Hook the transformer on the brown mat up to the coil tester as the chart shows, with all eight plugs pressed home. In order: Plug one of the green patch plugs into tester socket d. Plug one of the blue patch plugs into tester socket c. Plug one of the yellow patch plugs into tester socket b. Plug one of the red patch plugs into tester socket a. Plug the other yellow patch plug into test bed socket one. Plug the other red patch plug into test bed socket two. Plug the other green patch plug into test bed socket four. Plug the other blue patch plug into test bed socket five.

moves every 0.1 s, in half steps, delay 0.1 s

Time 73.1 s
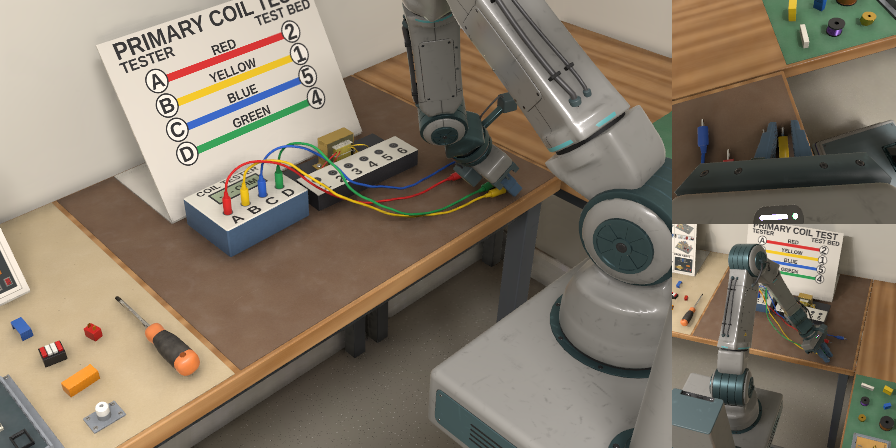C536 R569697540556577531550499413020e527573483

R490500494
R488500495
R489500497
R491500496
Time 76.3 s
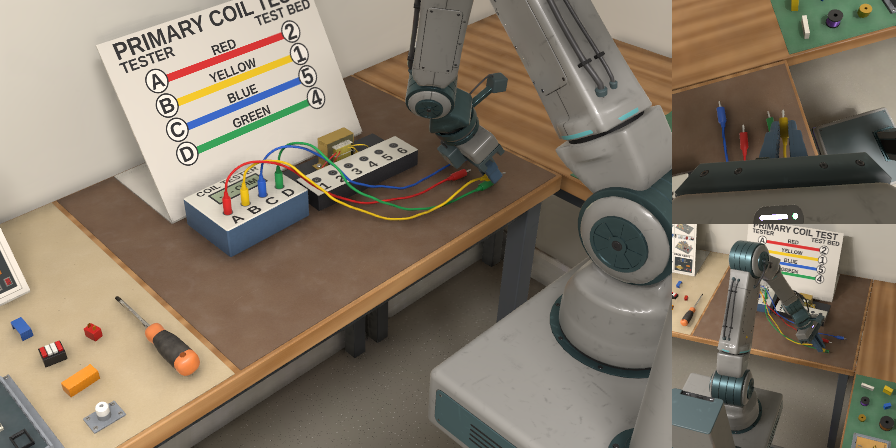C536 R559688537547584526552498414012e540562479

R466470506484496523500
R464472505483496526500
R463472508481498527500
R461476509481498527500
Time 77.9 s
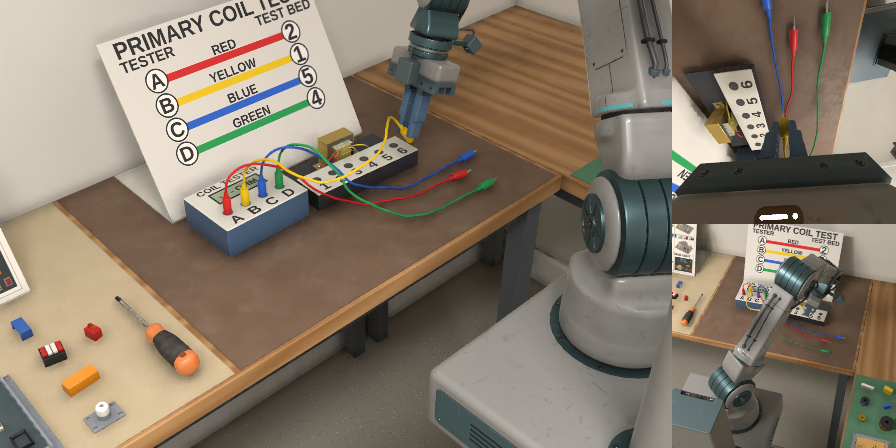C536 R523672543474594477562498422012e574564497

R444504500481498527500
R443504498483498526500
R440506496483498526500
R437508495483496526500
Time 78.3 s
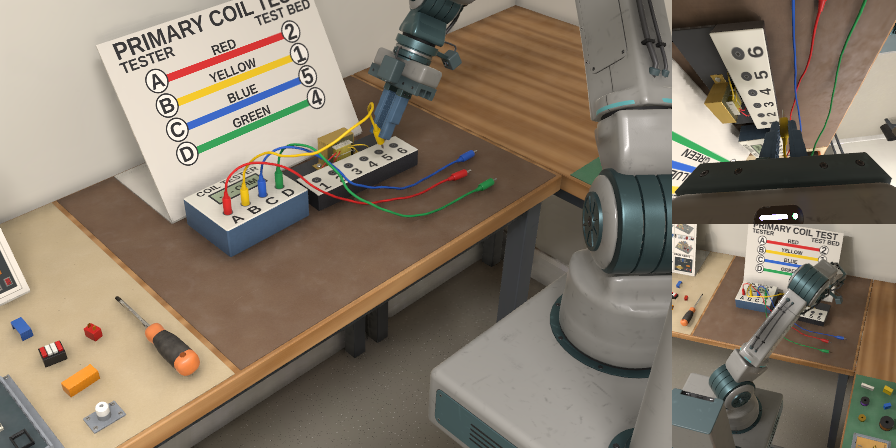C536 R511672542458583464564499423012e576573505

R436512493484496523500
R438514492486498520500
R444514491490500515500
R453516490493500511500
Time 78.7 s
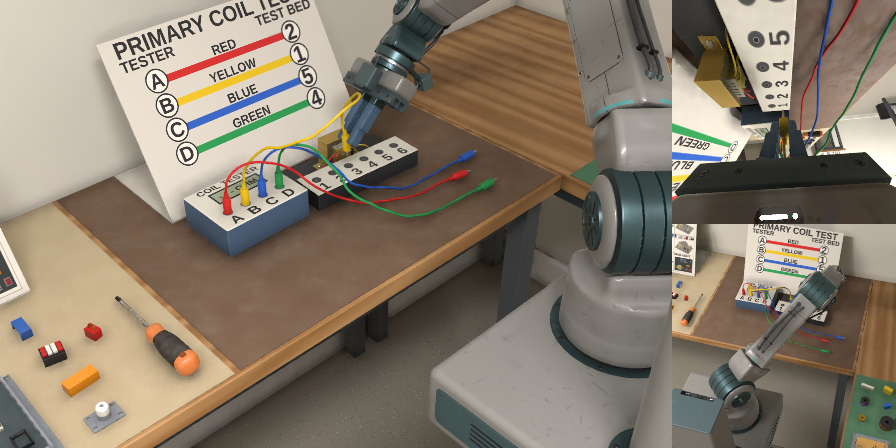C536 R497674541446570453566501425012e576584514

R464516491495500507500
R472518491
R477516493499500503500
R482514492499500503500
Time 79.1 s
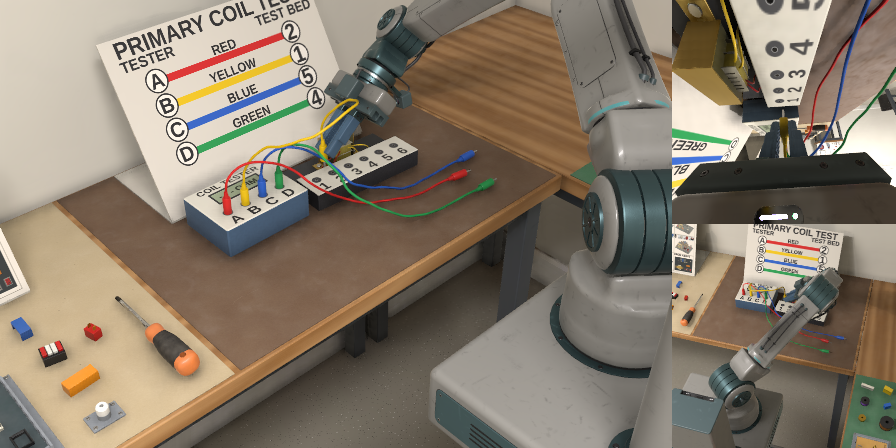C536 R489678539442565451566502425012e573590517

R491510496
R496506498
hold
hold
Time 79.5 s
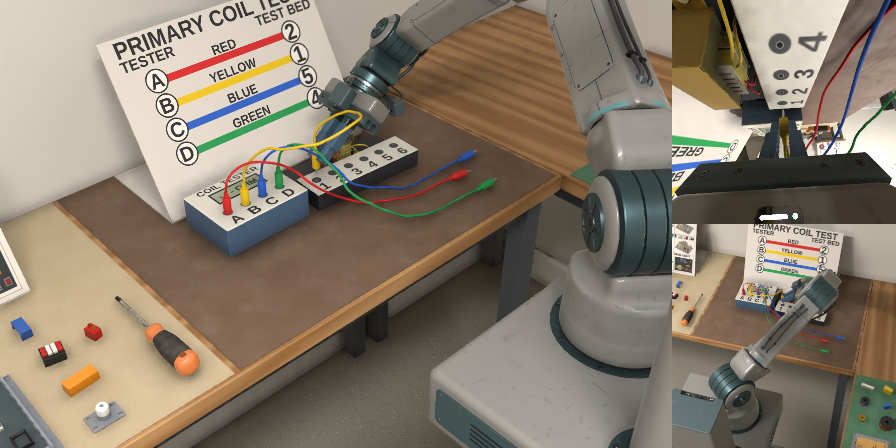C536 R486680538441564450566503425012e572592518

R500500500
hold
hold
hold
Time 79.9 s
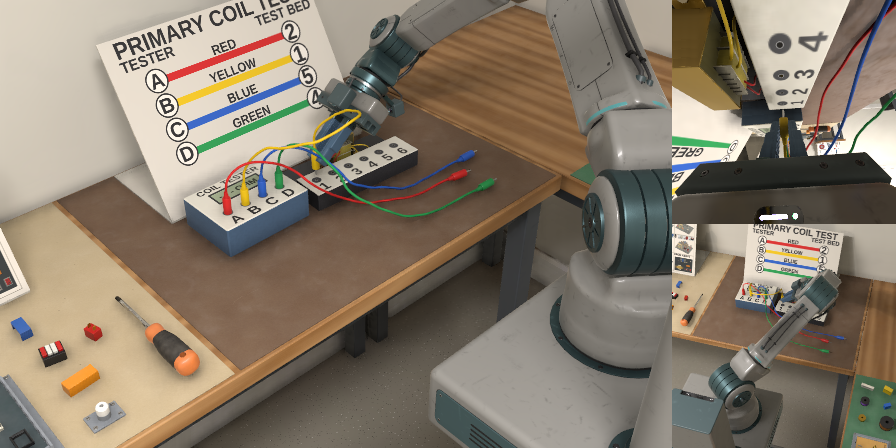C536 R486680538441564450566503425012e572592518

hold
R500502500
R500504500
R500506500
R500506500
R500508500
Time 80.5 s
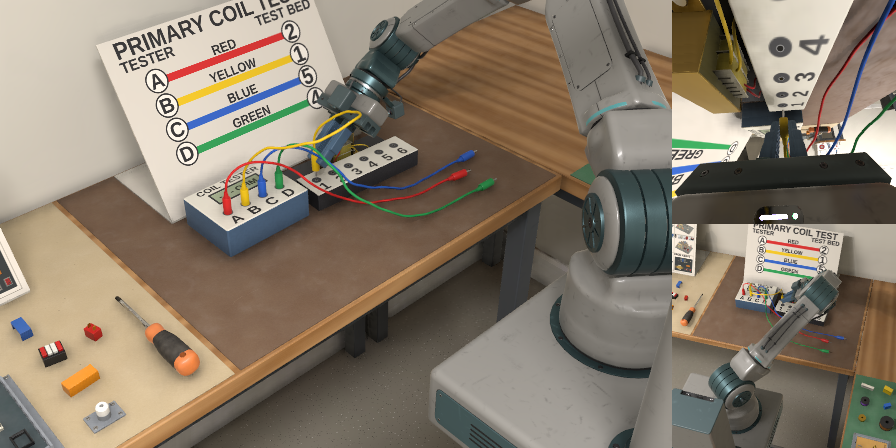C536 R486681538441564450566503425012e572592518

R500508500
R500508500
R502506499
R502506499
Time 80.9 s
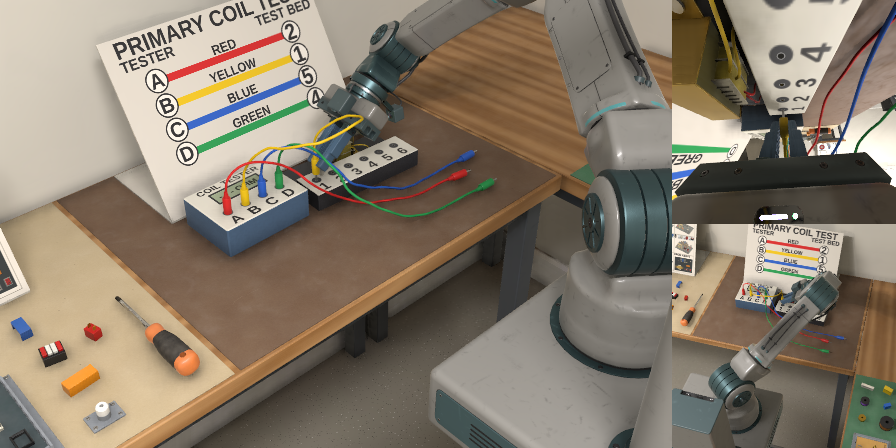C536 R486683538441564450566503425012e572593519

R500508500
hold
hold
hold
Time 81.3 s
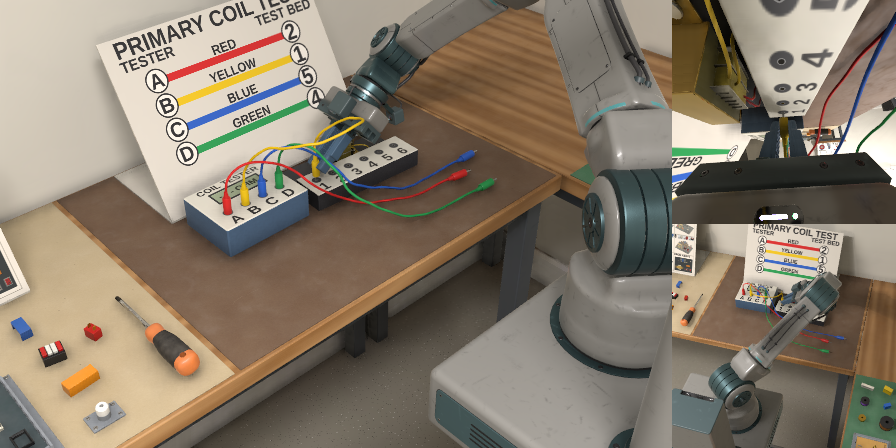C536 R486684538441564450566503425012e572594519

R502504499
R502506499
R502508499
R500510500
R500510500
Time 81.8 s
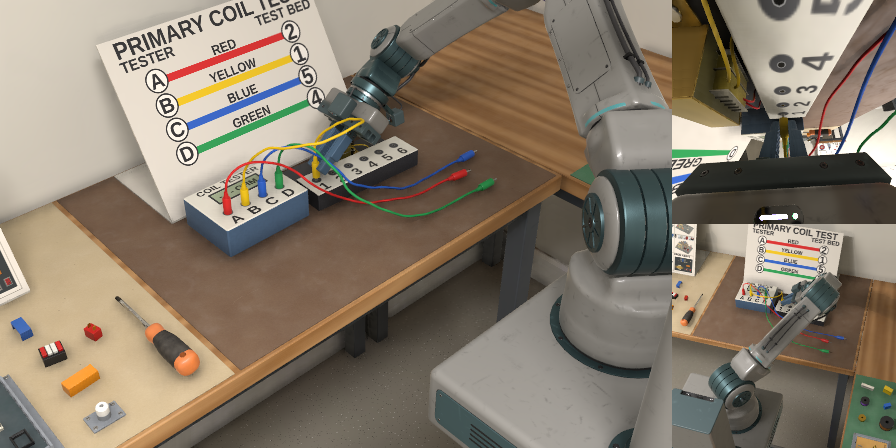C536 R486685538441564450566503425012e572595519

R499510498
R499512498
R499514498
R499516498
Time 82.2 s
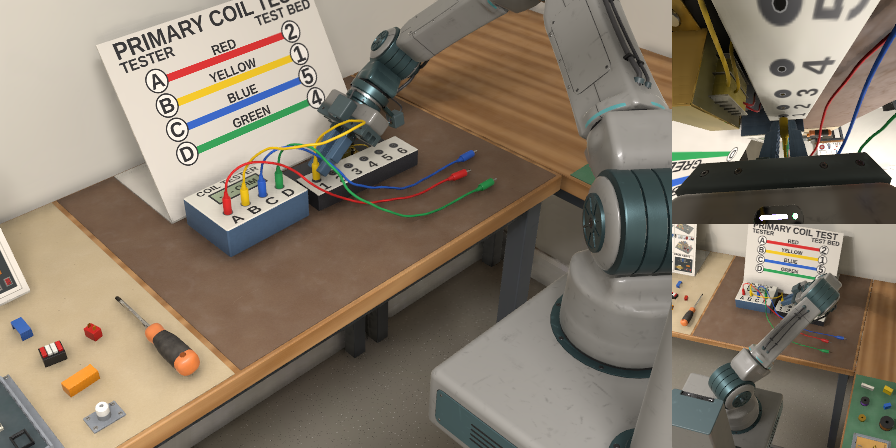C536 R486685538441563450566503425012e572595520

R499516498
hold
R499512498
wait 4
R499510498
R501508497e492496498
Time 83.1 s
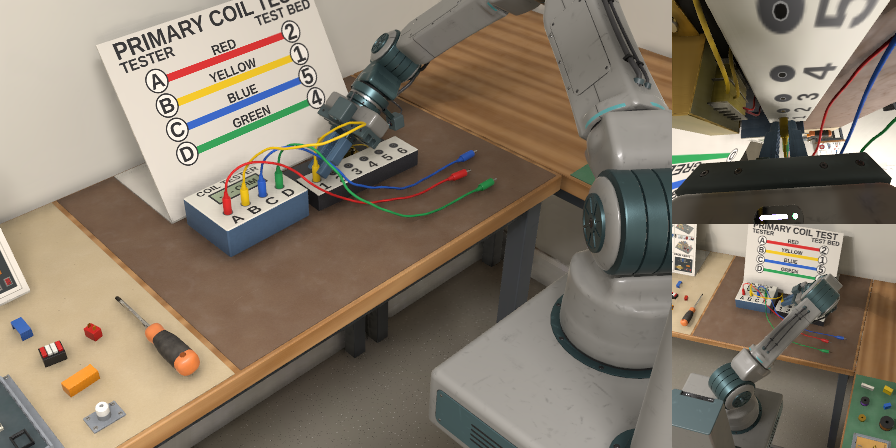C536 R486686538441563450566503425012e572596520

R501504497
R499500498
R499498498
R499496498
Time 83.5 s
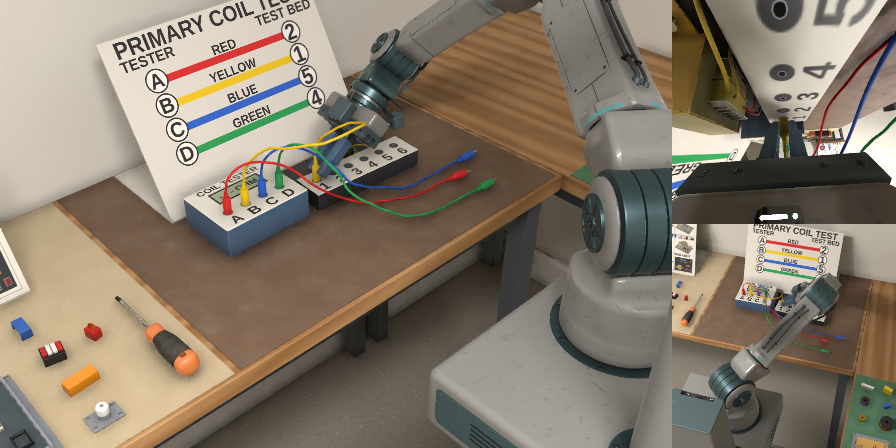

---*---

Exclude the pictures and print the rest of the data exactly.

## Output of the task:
Hook the transformer on the brown mat up to the coil tester as the chart shows, with all eight plugs pressed home. In order: Plug one of the green patch plugs into tester socket d. Plug one of the blue patch plugs into tester socket c. Plug one of the yellow patch plugs into tester socket b. Plug one of the red patch plugs into tester socket a. Plug the other yellow patch plug into test bed socket one. Plug the other red patch plug into test bed socket two. Plug the other green patch plug into test bed socket four. Plug the other blue patch plug into test bed socket five.

moves every 0.1 s, in half steps, delay 0.1 s

Time 73.1 s
C536 R569697540556577531550499413020e527573483

R490500494
R488500495
R489500497
R491500496
Time 76.3 s
C536 R559688537547584526552498414012e540562479

R466470506484496523500
R464472505483496526500
R463472508481498527500
R461476509481498527500
Time 77.9 s
C536 R523672543474594477562498422012e574564497

R444504500481498527500
R443504498483498526500
R440506496483498526500
R437508495483496526500
Time 78.3 s
C536 R511672542458583464564499423012e576573505

R436512493484496523500
R438514492486498520500
R444514491490500515500
R453516490493500511500
Time 78.7 s
C536 R497674541446570453566501425012e576584514

R464516491495500507500
R472518491
R477516493499500503500
R482514492499500503500
Time 79.1 s
C536 R489678539442565451566502425012e573590517

R491510496
R496506498
hold
hold
Time 79.5 s
C536 R486680538441564450566503425012e572592518

R500500500
hold
hold
hold
Time 79.9 s
C536 R486680538441564450566503425012e572592518

hold
R500502500
R500504500
R500506500
R500506500
R500508500
Time 80.5 s
C536 R486681538441564450566503425012e572592518

R500508500
R500508500
R502506499
R502506499
Time 80.9 s
C536 R486683538441564450566503425012e572593519

R500508500
hold
hold
hold
Time 81.3 s
C536 R486684538441564450566503425012e572594519

R502504499
R502506499
R502508499
R500510500
R500510500
Time 81.8 s
C536 R486685538441564450566503425012e572595519

R499510498
R499512498
R499514498
R499516498
Time 82.2 s
C536 R486685538441563450566503425012e572595520

R499516498
hold
R499512498
wait 4
R499510498
R501508497e492496498
Time 83.1 s
C536 R486686538441563450566503425012e572596520

R501504497
R499500498
R499498498
R499496498
Time 83.5 s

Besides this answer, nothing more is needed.